Losing the battle, winning the war
The latest UK figures show a 4% year-on-year increase in total fraud offences referred to the National Fraud Intelligence Bureau (NFIB) for the year ending June 2020. But there was a much bigger jump in cyber-related fraud, with a 34% increase in hacking incidents and 22% increase in computer viruses and malware in the same period.
This is because the same tools that are helping insurers to stamp out fraud are also being exploited by the criminals themselves, explains Melissa Townsley-Solis, co-founder and CEO of fraud detection firm GIACT.
"With so much personally identifiable information (PII) available online and through the Dark Web, it is easier than ever to create complex identities using a real person's PII, a completely fabricated identity, or an identity that combines real and fictitious PII,” she says.
“These identities are often leveraged to takeover an account or create a new account with the goal of extracting funds, goods and/or services.”
Two factors have driven the recent spike in fraud events, according to Townsley-Solis: an accelerated movement towards digital accounts and payments (which was in part fuelled by the Covid-19 pandemic) and the establishment of well-organised, well-funded fraud rings.
"The convergence of these two trends, as well as the continued reliance on passwords to protect sensitive financial information, has allowed financial crime to flourish,” she continues.
“The pandemic has also allowed fraud operators to take advantage of companies as they rely more on digital platforms, especially businesses that may not have been as prepared as they needed to be to handle a new way of conducting business digitally."
Social engineering and business email compromise is one way in which malicious actors are seeking to defraud businesses. By using social engineering, they able to convince their victims to carry out financial transactions, diverting money straight into the criminals' bank accounts.
"Social engineering and business email compromise should be a big concern," says Townsley-Solis. "For fraudsters, it has become big business, with well-organised fraud operations popping up across the globe. In fact, the FBI reports that business email compromise is responsible for nearly $2bn in losses a year."

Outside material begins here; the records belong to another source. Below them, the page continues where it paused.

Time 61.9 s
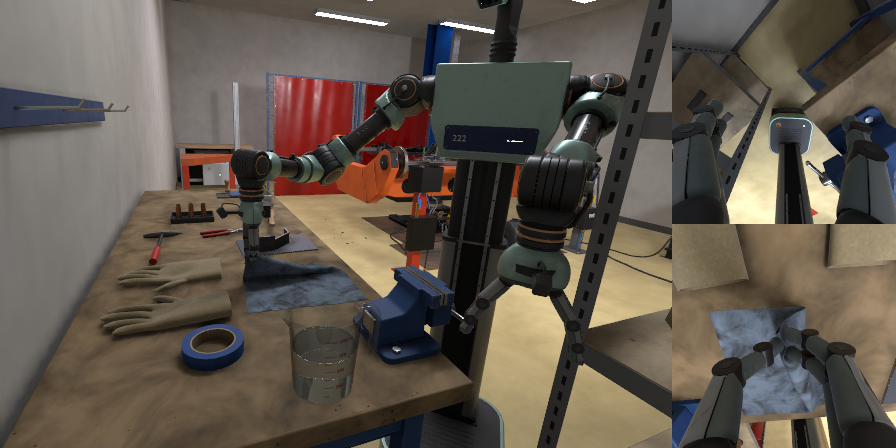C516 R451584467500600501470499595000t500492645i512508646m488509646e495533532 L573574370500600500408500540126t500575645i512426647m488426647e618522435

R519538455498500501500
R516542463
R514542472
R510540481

Social engineering tactics have also become extremely advanced. Not only are fraudsters able to map out the organisational structure of a business in order to mimic the email of an executive with transactional authority, or the email of a vendor with a regular payment relationship, but they also go as far as to use voice ‘deep fakes’ of a CEO, for example, to socially engineer employees to misdirect funds.
"The key to mitigating the risk of businesses email compromise includes educating employees on how to spot attempts, adding external email warnings, and, most importantly, applying a robust account validation process," she says.